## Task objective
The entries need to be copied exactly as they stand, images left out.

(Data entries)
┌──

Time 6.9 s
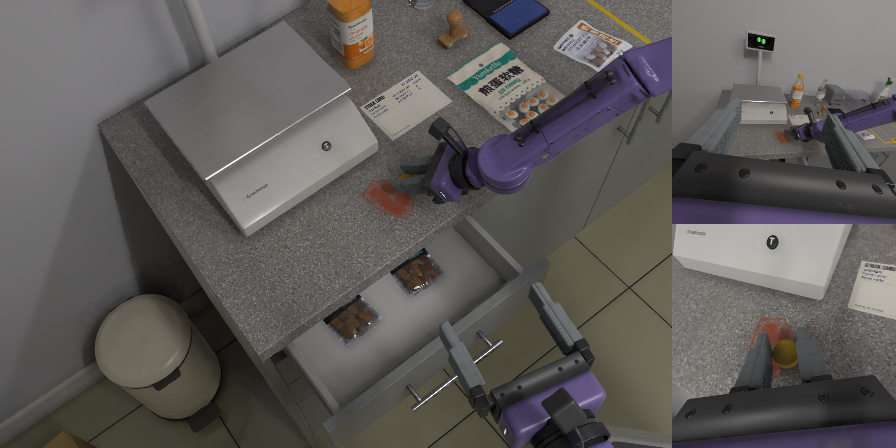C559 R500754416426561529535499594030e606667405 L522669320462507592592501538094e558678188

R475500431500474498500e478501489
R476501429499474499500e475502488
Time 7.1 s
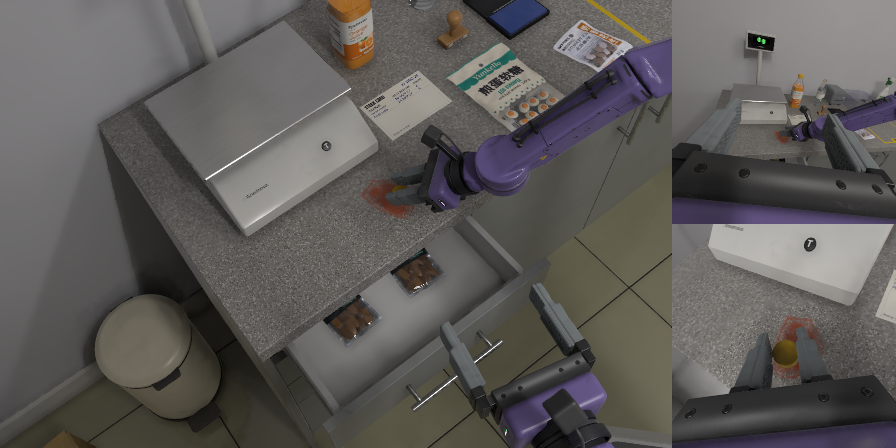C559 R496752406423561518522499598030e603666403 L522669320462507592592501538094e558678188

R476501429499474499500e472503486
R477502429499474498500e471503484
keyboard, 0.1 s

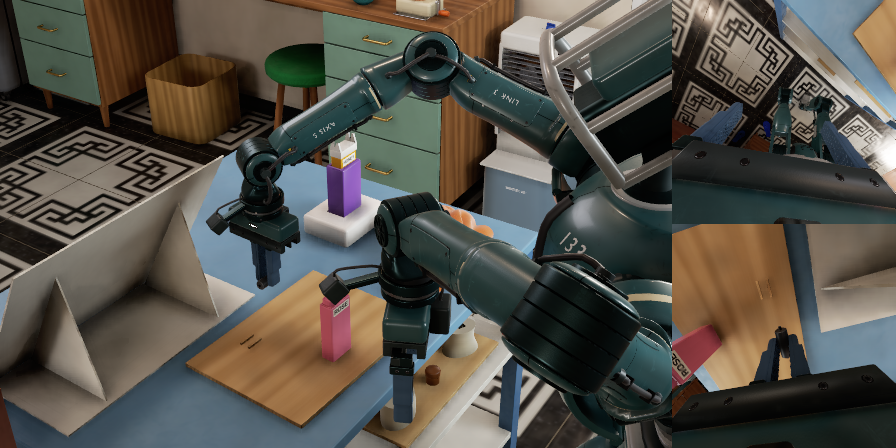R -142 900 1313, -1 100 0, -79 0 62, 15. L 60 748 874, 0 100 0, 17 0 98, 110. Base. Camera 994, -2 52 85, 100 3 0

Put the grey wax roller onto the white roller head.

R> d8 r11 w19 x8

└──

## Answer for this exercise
Time 6.9 s
C559 R500754416426561529535499594030e606667405 L522669320462507592592501538094e558678188

R475500431500474498500e478501489
R476501429499474499500e475502488
Time 7.1 s
C559 R496752406423561518522499598030e603666403 L522669320462507592592501538094e558678188

R476501429499474499500e472503486
R477502429499474498500e471503484
keyboard, 0.1 s

R -142 900 1313, -1 100 0, -79 0 62, 15. L 60 748 874, 0 100 0, 17 0 98, 110. Base. Camera 994, -2 52 85, 100 3 0

Put the grey wax roller onto the white roller head.

R> d8 r11 w19 x8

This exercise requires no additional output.